Corea Sud, 120 casi nei luoghi della movida a Seul – I contagi da coronavirus registrati nel focolaio di Itaewon, il quartiere della movida di Seul, sono saliti a 120, a causa delle infezioni secondarie che stanno emergendo non solo nella capitale, ma anche in altre città, come Busan, e l’isola di Jeju, diffondendo il timore di una nuova ondata nel Paese. Il ministero della Sanità ha riferito di 20.000 test fatti finora per circoscrivere l’infezione. Il ‘super diffusore’ è un uomo di 29 anni che ha frequentato a Itaewon, nel weekend del primo maggio, cinque locali.

Ue: “Riaprire le frontiere tra Paesi simili sul virus” – “Le restrizioni ai viaggi ed i controlli alle frontiere Ue dovrebbero essere gradualmente revocati se gli sviluppi epidemiologici proseguono con l’attuale trend positivo e quando ci sara’ un livello sufficientemente basso. Se questo non è subito possibile, le restrizioni ai viaggi ed i controlli alle frontiere dovrebbero essere revocati per le regioni, le aree e gli Stati membri con un’evoluzione positiva ed una situazione epidemiologica abbastanza simile”. Così Bruxelles sulla ripresa della libertà di movimento.

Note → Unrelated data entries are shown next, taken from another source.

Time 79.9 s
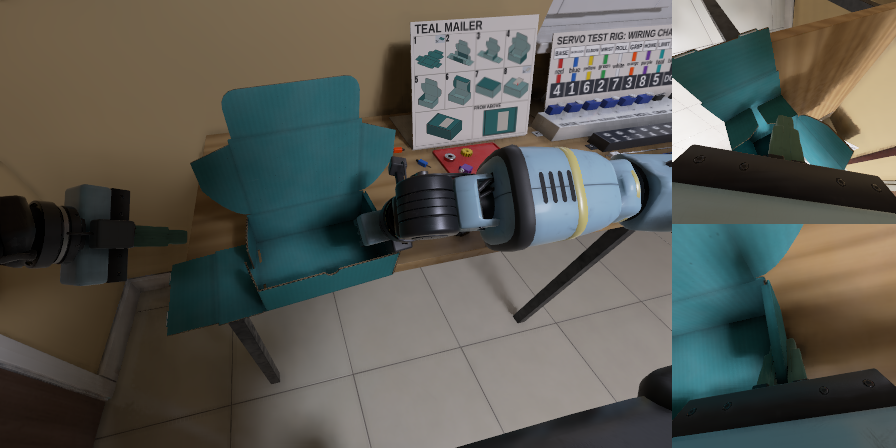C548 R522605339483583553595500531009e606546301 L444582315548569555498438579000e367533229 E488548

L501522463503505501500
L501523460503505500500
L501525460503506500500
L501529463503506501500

Spadafora: “Riapertura dei centri sportivi entro il 25 maggio” – “Riapriremo le strutture sportive al massimo entro il 25 maggio, se possibile anche prima. Metteremo risorse a disposizione per attuare il protocollo di sicurezza per le realtà che avessero problemi ad attuarlo attraverso la società Sport e Salute”. Così il ministro dello Sport, Vincenzo Spadafora, nell’informativa al Senato.